The truth was the party from a couple nights ago hadn't been enough to satiate my newly found...appetite. I had been able to focus relatively well the next day, without the help of Adderall, but my body soon started to alert me that it wasn't satisfied yet. I couldn't seem to eat enough food, and I was sure that my body would continue to rebel until I gathered more soul fragments.

Still, if my attention problem could be fixed with Adderall, my hunger problem could be fixed with food. Desmond hadn't been around to pressure me into stealing souls, so I would deal with this my own way. By stuffing my face.

By the time I was second in line, I really wasn't feeling right. I was shifting nervously from foot to foot, anxious fill my belly with food, in hopes that it would make me feel normal. I lifted my left hand to pull out an eyelash, but caught myself midway. I firmly crossed my arms and tried to concentrate on not picking at myself.

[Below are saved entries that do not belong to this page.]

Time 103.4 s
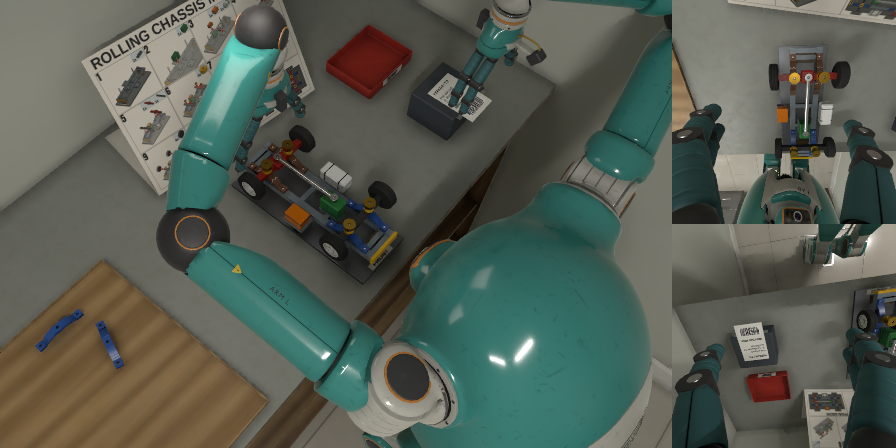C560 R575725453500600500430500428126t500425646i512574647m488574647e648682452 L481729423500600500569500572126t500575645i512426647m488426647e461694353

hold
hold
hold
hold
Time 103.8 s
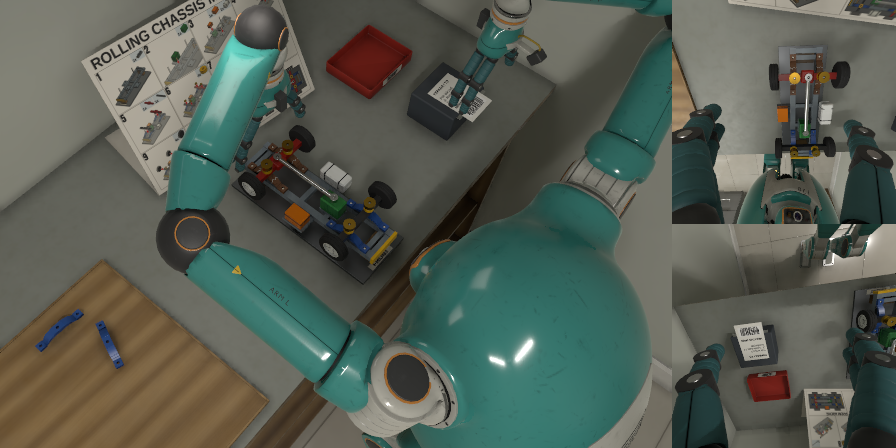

The girl in front of me sure seemed to be taking her time. The cashier had asked her if she wanted anything else with her wrap and cookie, and I saw her eyeing the baklava, which was on display in a glass dome dish.

I also looked at the baklava with desire in my eyes. Except, when I thought about it, I realized that I didn't want the baklava for myself. I wanted the girl in front of me to eat it. No, I needed her to eat it. I needed her to eat it more desperately than I needed to eat a falafel wrap, the idea of which I had been slobbering over only a moment ago.

Without really thinking about what I was doing, I scooted forward, toward the girl. She was too focused on the baklava to notice the crazed need in my eyes. Then, I suddenly composed myself. I leaned onto my elbow on the counter and smiled at the girl. "Erm, hi," I said, managing to undo the cool composure that I'd been going for.

She looked at me, confused, probably wondering why the hell I was talking to her while she was trying to order food.

I pushed forward. "So I saw you eyeing the baklava."

"Do you want it? I don't need it. You can have it if you want." She still looked confused because there were three pieces left in the glass dome.

This was definitely not going well. "No, no, I'm good!" I quickly said, before she made up her mind to not get any. "It's just that you looked like you were having trouble deciding, so I thought I would help you."